说完这话,没发现有动静,他转过头,看着空荡荡的房间,猛然记起棠婉已经去掖庭了。
这些日子的相处让他下意识地在思考完毕后叫她,如今棠婉不在了,萧修濮有些不自在。
看着空荡荡的房间,萧修濮闭上了眼睛。
算起来,他和棠婉也已经算是两清了,他报答了棠婉父亲的恩情,而棠婉是自愿去掖庭的,与他无关。

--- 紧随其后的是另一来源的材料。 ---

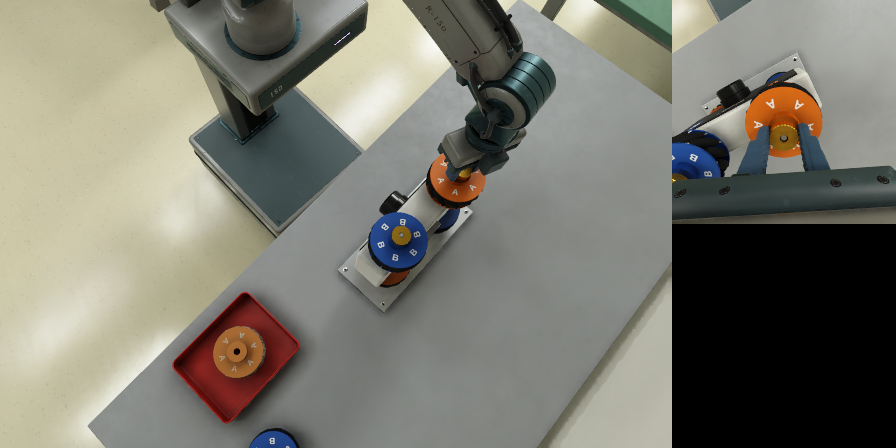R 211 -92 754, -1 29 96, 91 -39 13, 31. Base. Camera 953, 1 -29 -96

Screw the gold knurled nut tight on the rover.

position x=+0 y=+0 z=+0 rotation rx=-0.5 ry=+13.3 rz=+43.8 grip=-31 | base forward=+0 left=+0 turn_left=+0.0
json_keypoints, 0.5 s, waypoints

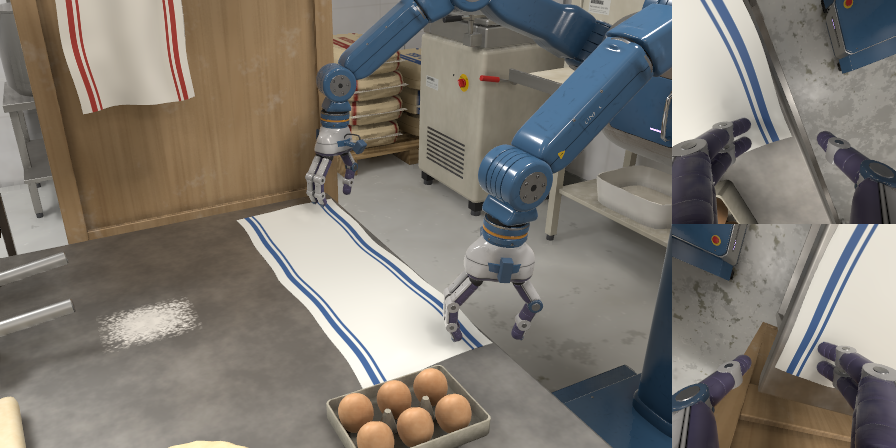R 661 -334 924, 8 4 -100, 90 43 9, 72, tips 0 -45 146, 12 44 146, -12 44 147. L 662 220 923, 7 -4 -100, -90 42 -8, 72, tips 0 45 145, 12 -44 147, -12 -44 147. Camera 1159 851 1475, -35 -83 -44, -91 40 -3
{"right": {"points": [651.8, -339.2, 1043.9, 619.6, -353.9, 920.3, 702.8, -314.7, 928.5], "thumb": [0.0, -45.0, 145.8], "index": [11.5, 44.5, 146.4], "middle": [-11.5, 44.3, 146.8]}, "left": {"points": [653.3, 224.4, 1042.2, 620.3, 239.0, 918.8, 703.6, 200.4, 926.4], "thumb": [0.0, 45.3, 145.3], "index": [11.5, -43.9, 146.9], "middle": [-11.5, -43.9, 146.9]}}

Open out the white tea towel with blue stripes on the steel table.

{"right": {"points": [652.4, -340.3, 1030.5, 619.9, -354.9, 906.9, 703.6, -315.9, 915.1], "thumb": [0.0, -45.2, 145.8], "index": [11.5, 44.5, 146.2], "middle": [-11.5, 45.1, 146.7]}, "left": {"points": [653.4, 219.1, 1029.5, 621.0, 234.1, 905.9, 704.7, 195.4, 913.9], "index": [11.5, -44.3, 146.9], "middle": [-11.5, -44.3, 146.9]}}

他完全可以不管棠婉,因为他们此时已经可以桥归桥路归路了。
虽说如此,萧修濮总觉得自己的心里少了些什么,让他有些不舒服。
萧修濮皱了皱眉头,直起身子,低声说道:“她欠我的债还没还,我要是不管她了,我的债怎么办?”
想到这里,萧修濮心中舒服了许多。
他掀开被子,穿上了衣服,走了出去。
管家刚好端着汤要给萧修濮补补身子,一到门口就看见了穿戴整齐的萧修濮。
管家有些错愕,问道:“您这是要出去吗?”
萧修濮没有转头,继续整理着自己的衣服,沉沉的应了一声。
管家看了一眼天色,有些担心的说道:“现在天已经很晚了,您还是明日再出去吧。”
萧修濮转过身,看着管家说道:“无妨。”
原本正准备出门,他突然想起了一些什么,走回到房间里,拉开柜子,拿出了一个东西塞进了袖子里。
拿完东西,他马上就走了。
房里只剩下管家看着自己手里的汤,他无奈地摇了摇头,端着汤走了出去。
萧修濮坐上马车,来到了离掖庭有段路程处停了下来。
吩咐人把车停远一些,自己则偷偷潜入掖庭。
他来到一处不高的墙,凭着轻功飞上墙,抓着墙顶,环顾了一下四周,没发现有什么异常,就一跃而下。
凭着记忆,他来到了棠婉的房间外。
因为时间已经到半夜了,棠婉此时早就已经歇下了。
萧修濮轻轻拉开窗户的栓,拉开窗户,轻轻跳进了房间里。
棠婉没有睡得很熟,听到了窗户的栓子被拨开的声音立马警惕了起来。